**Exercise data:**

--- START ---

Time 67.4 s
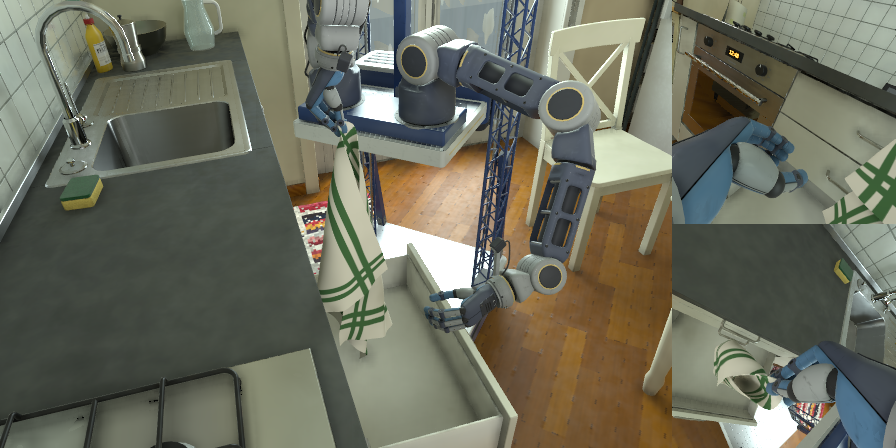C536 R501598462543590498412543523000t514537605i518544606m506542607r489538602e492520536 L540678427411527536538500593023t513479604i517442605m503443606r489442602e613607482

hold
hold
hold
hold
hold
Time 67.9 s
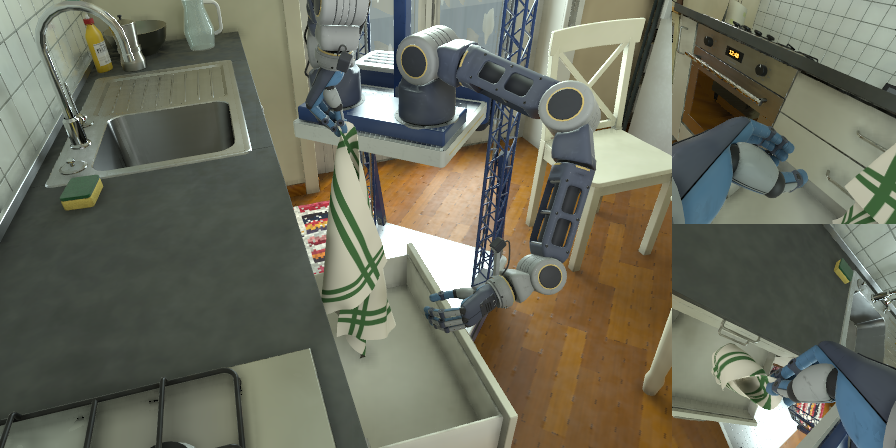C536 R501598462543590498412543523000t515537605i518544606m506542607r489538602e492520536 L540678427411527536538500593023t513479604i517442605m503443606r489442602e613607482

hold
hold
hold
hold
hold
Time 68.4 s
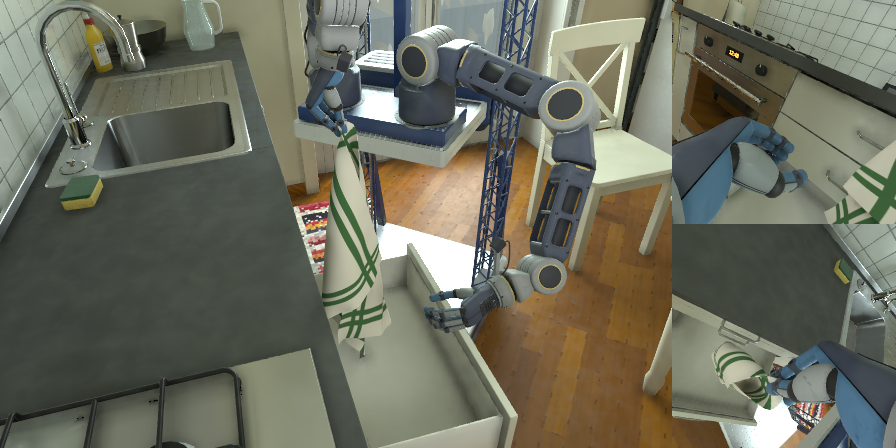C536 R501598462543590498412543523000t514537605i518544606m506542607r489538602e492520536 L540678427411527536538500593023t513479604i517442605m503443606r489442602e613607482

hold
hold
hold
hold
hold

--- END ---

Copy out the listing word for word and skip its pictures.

Time 67.4 s
C536 R501598462543590498412543523000t514537605i518544606m506542607r489538602e492520536 L540678427411527536538500593023t513479604i517442605m503443606r489442602e613607482

hold
hold
hold
hold
hold
Time 67.9 s
C536 R501598462543590498412543523000t515537605i518544606m506542607r489538602e492520536 L540678427411527536538500593023t513479604i517442605m503443606r489442602e613607482

hold
hold
hold
hold
hold
Time 68.4 s
C536 R501598462543590498412543523000t514537605i518544606m506542607r489538602e492520536 L540678427411527536538500593023t513479604i517442605m503443606r489442602e613607482

hold
hold
hold
hold
hold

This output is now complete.